A live maritime intelligence platform tracking sanctioned and dark-fleet vessels globally, built from public data and running continuously since May 2026.
Dark Fleet Watch is one of our own systems — built to answer a specific question that our clients in maritime insurance and compliance keep running into. When a vessel is renamed, reflagged and re-registered through opaque ownership chains, how do you know it’s the same hull that appeared on last year’s sanctions list?
The platform ingests global vessel-tracking signals in real time — roughly 130,000 to 220,000 position reports per hour — and cross-references them against sanctions lists published by the US Treasury, the UK Foreign Office, and Ukrainian defence intelligence. On top of that sits a behavioural layer that watches for the things a static list cannot see: AIS blackouts, implausible positions, proximity to known transshipment activity.
At any given moment the platform is monitoring around 2,300 vessels under active designation, drawn from more than 3,600 individual sanctions entries across multiple lists. A vessel that appears on three different lists is one vessel with three pieces of corroborating evidence — the sort of distinction that matters when a claim is later examined.

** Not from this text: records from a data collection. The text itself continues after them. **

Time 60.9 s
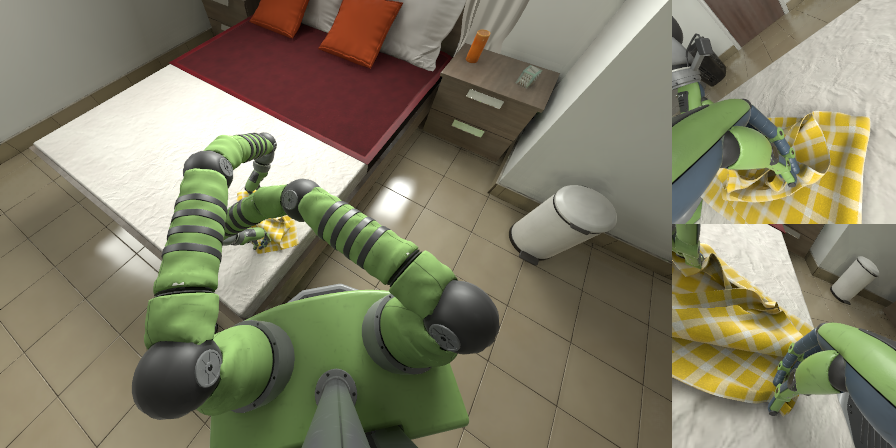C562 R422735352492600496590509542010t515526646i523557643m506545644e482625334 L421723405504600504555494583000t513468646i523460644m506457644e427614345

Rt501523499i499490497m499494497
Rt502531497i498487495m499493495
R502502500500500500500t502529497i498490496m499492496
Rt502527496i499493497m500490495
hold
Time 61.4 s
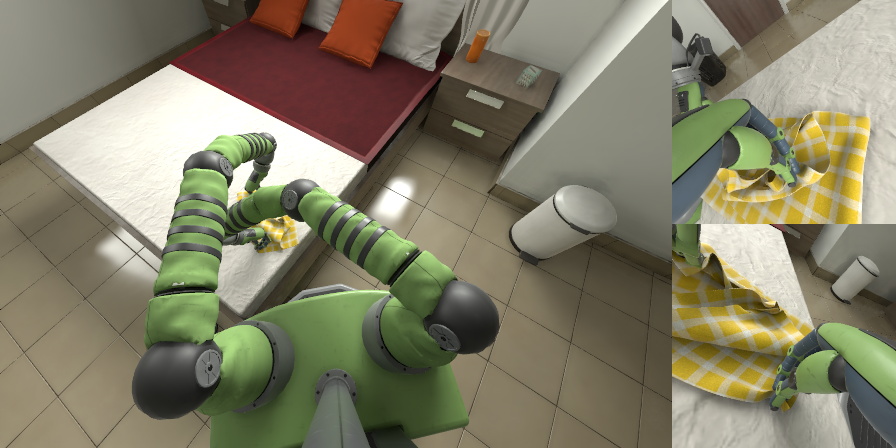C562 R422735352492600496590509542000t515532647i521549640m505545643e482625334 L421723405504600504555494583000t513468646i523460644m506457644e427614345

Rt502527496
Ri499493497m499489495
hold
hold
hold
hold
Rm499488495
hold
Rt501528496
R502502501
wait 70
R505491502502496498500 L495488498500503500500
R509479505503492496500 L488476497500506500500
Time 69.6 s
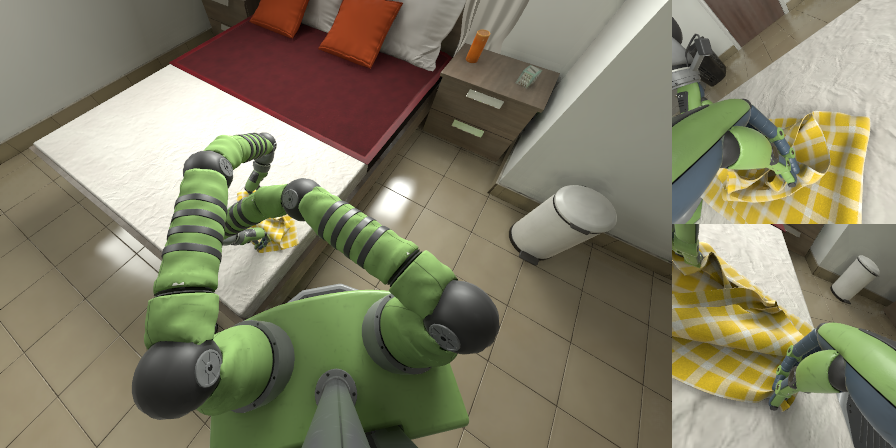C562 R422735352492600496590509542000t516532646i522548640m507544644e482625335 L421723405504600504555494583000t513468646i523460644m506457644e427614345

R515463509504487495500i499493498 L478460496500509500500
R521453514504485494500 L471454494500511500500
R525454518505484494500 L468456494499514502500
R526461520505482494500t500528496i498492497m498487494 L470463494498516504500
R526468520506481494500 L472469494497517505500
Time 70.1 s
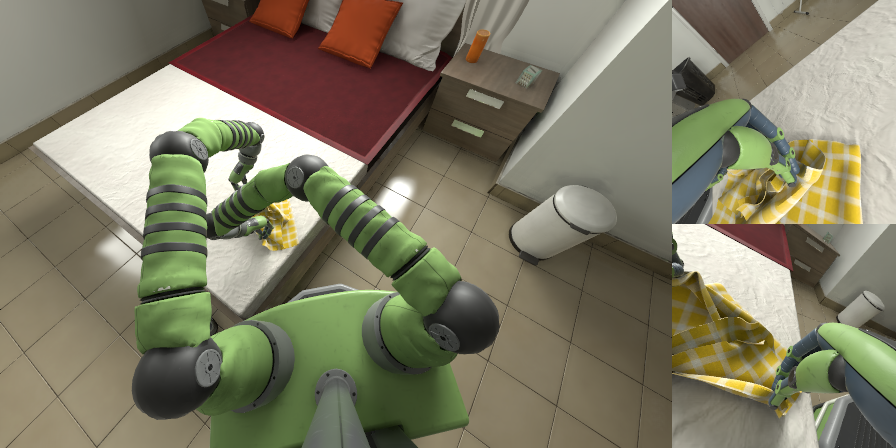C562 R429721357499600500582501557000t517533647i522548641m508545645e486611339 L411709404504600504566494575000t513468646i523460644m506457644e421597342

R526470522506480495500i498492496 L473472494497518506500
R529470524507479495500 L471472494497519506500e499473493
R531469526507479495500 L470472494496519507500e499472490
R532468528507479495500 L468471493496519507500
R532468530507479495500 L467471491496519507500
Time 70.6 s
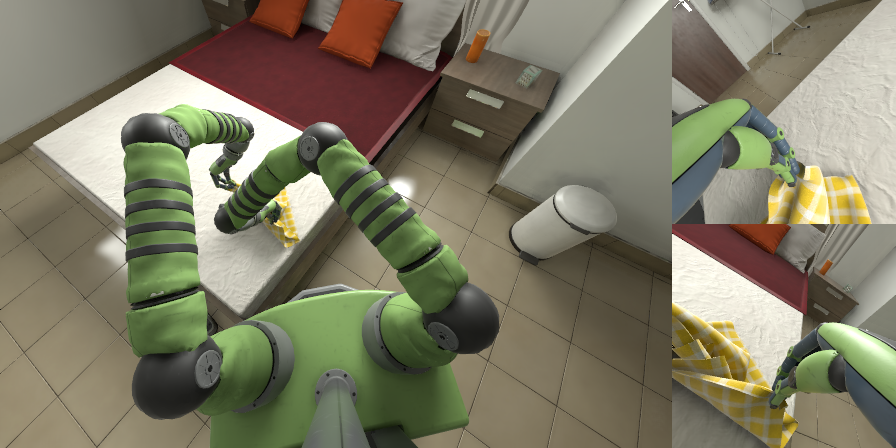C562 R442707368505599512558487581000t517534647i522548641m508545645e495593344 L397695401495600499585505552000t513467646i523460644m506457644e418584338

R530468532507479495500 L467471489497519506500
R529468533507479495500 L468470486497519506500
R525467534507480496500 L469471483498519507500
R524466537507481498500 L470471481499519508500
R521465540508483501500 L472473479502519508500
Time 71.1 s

For any flagged vessel, the platform produces a dated evidence record: what was knowable, and when. That is the artefact a compliance officer needs when a regulator asks the same question later.

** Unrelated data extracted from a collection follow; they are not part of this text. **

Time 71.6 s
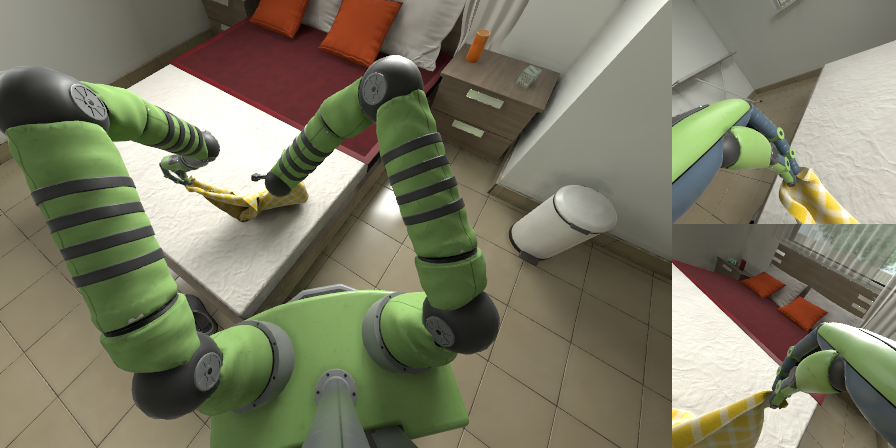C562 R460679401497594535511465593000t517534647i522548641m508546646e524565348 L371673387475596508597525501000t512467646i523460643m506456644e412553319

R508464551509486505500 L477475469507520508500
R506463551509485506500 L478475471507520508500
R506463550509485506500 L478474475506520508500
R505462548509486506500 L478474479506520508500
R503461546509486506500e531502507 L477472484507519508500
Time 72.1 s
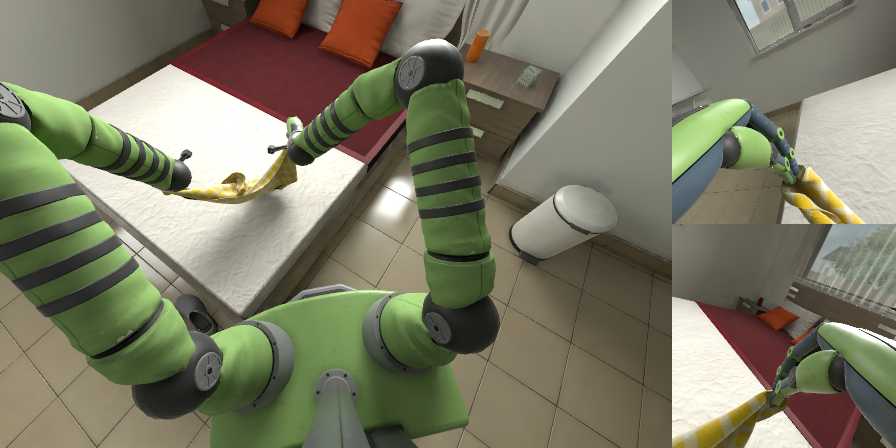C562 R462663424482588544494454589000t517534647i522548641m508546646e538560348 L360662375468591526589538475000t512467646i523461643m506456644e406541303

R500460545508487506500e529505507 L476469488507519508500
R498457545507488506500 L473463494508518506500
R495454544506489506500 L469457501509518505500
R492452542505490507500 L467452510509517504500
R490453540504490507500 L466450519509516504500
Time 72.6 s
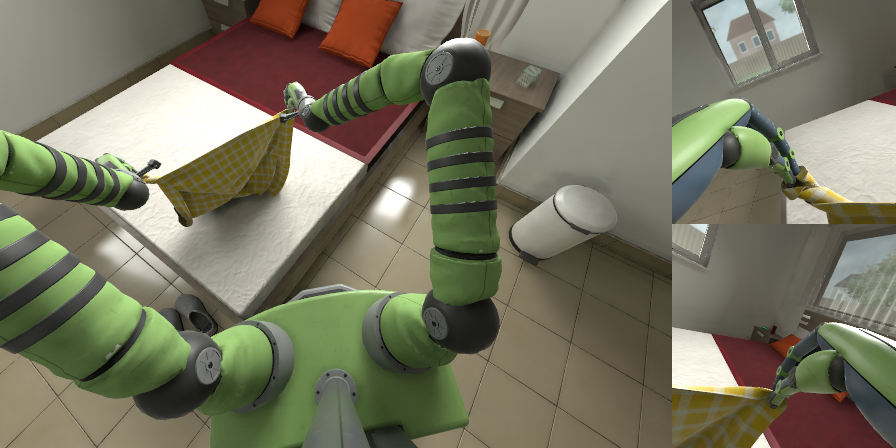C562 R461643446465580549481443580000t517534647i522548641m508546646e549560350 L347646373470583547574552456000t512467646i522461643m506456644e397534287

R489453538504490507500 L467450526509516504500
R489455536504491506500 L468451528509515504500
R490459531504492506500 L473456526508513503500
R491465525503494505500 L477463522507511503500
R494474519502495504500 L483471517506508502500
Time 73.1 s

A single 4 GB virtual server. PostgreSQL with the TimescaleDB extension handles the time-series data — currently around 100 million position records across a rolling thirty-day window, automatically pruned. FastAPI serves the web interface; PM2 supervises the ingestion, detection and refresh services independently, so a failure in one does not cascade to the others. The whole thing runs for less than £75 per year in infrastructure.
The database work here is where the interesting engineering lives. A single query rewrite reduced the front-page load time from 45 seconds to 0.3 seconds — a factor of 130 — by teaching Postgres to seek per vessel rather than scan across all of them. Retention policies keep the working set stable indefinitely without operator intervention. Ingestion has survived — and correctly diagnosed — a two-week upstream data outage without corrupting the historical record.
Because it demonstrates the shape of database work we do for clients: taking a messy, heterogeneous world of public data (sanctions lists in three different XML dialects, a Cloudflare-protected Ukrainian government catalogue, a real-time WebSocket feed) and turning it into something quiet, reliable, and answer-shaped.
The same pattern — ingest, structure, monitor, alert — sits under most of the intelligence work After the Rain builds for its clients.